• Welcome to TechPowerUp Forums, Guest! Please check out our forum guidelines for info related to our community.

Tesla T4 Problems

sozkan

New Member
Joined
Mar 9, 2020
Messages
19 (0.66/day)
Hello, We have a Threadripper TRX40 workstation using Tesla T4 overheating.
I had some troubles during the installation. I thought it was gone!
But the problem seems like still remain unsolved. GPU temperature is at minimum 57, on simple benchmarks ( not eve stress test ) over heating up to 91 Celsius and GPU close it self.
GPU memory always in use even in idle stage.
Teslat4-1.gif
Teslat4-0.gif

Configuration viideo:

Any idea what is going on?
Best
Serkan
 
Last edited:
Joined
Jun 29, 2009
Messages
1,146 (0.29/day)
Location
austria
System Name ibuytheusedstuff
Processor 5960x
Motherboard x99 sabertooth
Cooling water
Memory 32 dual ranked
Video Card(s) 1080ti
Display(s) 120hz
Power Supply antec 1200 oc
Mouse mx 518
Keyboard roccat arvo
i cannot find a 441.08 driver that officially supports tesla cards.
this is the latest with cuda 10.2 for tesla t series


maybe its worth a try

sorry i misread that its you are using the latest drivers!
 
Last edited:

sozkan

New Member
Joined
Mar 9, 2020
Messages
19 (0.66/day)
i cannot find a 441.08 driver that officially supports tesla cards.
this is the latest with cuda 10.2 for tesla t series


maybe its worth a try
Thank you for quick response.
I have installed actually the same driver, But during the installation has error and suggested to install DHC version. Later suggested standard version. I have no clue which one is working. But it is working with fault. Memory in Full load but no work load on it!

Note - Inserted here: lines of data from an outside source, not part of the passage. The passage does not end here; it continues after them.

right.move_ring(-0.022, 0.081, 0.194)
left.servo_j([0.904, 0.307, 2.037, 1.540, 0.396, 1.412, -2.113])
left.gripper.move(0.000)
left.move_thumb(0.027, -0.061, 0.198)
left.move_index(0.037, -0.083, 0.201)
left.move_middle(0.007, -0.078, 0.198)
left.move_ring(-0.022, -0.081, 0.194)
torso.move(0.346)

It does heat from memory reason I guess.
I have made new video about the problem.
 
Joined
Jun 29, 2009
Messages
1,146 (0.29/day)
Location
austria
System Name ibuytheusedstuff
Processor 5960x
Motherboard x99 sabertooth
Cooling water
Memory 32 dual ranked
Video Card(s) 1080ti
Display(s) 120hz
Power Supply antec 1200 oc
Mouse mx 518
Keyboard roccat arvo
it was my fault misreading info on gpu-z sorry
never saw this memory usage myself-the card seems to downclock okay

is this a new card?
newest bios on your motherboard?

maybe ya could post all your specs for easier helping? thx

did ya try to swap the cards to another slot?
are all pci-e slots occupied?
can ya switch the tesla card to pci-e 3.0 in bios?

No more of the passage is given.